MikeZemack wrote on 07/28/2010 07:54:45 PM:

Where is the evidence that Ayn Rand ever endorsed a shallow, generalized viewpoint that “derided the unemployed as victims of their own laziness”? As a committed Objectivist, I could tell you that there isn’t any. It looks like a bit of guilt by association going on here. While laziness might be true of some of today’s unemployed, including the idle rich whom she disdained, Ayn Rand would have rightly viewed most as victims of disastrous government policies, although she would not hold them totally blameless if they supported the policies that led to their unemployment. She was a true champion of the middle class, which she viewed as “a country’s motor and lifeblood”.

As to “the Ayn Rand right”, there isn’t any.

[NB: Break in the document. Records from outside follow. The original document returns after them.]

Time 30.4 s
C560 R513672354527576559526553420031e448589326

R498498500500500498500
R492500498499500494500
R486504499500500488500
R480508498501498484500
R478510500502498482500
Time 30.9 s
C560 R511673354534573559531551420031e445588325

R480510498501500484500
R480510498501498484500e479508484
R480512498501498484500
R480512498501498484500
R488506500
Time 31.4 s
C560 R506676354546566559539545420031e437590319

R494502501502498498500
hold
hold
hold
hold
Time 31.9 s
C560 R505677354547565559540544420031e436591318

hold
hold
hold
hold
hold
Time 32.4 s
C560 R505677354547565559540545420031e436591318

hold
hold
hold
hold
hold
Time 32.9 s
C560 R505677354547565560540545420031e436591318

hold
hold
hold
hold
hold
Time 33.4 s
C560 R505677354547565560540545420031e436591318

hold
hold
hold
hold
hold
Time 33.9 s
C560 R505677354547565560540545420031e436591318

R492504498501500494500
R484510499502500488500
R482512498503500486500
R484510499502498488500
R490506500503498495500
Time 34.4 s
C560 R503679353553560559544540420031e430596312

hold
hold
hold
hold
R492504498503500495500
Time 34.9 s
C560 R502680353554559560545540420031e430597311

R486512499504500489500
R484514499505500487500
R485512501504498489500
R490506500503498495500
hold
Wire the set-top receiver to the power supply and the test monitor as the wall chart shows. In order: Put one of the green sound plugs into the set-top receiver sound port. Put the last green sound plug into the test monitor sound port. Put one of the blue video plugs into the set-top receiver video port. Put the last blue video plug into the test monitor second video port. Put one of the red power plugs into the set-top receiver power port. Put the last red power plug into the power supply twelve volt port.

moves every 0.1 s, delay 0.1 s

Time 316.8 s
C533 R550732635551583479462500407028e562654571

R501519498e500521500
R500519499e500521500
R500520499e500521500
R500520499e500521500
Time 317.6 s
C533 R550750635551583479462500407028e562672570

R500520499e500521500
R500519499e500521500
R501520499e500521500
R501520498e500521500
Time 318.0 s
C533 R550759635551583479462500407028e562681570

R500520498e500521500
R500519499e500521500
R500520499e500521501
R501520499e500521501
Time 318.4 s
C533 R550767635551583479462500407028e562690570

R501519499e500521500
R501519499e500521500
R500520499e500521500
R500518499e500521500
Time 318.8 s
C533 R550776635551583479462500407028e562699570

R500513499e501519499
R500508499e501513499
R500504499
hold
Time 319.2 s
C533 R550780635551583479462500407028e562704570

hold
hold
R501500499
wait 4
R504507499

Today’s American right is dominated by the Christian conservatives and to a lessor extent the libertarians, both of whom stand philosophically opposed to Objectivism’s most important metaphysical, epistemological, and ethical essentials. It’s true that many on the right will wave the Ayn Rand banner when it suits them, cherry picking isolated out-of-context bits and pieces of her idea system. But you will learn little about her thinking by paying attention to Angle or Paul.

As to Mr. McManus and his ilk, ad hominem and straw man tactics are common methods of attacking Ayn Rand, because they dare not confront her ideas openly and honestly. This sort of empty, backhand slap at Ayn Rand is typical of those who simply can’t refute her ideas.